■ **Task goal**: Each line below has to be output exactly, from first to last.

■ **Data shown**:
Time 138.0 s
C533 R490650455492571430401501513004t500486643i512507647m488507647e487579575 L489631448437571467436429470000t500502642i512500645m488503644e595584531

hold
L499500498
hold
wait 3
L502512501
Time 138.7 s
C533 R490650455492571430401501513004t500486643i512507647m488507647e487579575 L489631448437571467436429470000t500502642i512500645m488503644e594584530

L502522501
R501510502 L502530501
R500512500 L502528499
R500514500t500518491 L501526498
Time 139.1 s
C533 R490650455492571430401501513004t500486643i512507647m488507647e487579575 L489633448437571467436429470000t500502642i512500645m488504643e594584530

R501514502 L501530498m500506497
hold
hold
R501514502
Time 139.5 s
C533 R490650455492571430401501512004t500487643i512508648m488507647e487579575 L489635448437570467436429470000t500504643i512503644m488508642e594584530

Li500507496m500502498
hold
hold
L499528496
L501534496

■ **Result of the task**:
Time 138.0 s
C533 R490650455492571430401501513004t500486643i512507647m488507647e487579575 L489631448437571467436429470000t500502642i512500645m488503644e595584531

hold
L499500498
hold
wait 3
L502512501
Time 138.7 s
C533 R490650455492571430401501513004t500486643i512507647m488507647e487579575 L489631448437571467436429470000t500502642i512500645m488503644e594584530

L502522501
R501510502 L502530501
R500512500 L502528499
R500514500t500518491 L501526498
Time 139.1 s
C533 R490650455492571430401501513004t500486643i512507647m488507647e487579575 L489633448437571467436429470000t500502642i512500645m488504643e594584530

R501514502 L501530498m500506497
hold
hold
R501514502
Time 139.5 s
C533 R490650455492571430401501512004t500487643i512508648m488507647e487579575 L489635448437570467436429470000t500504643i512503644m488508642e594584530

Li500507496m500502498
hold
hold
L499528496
L501534496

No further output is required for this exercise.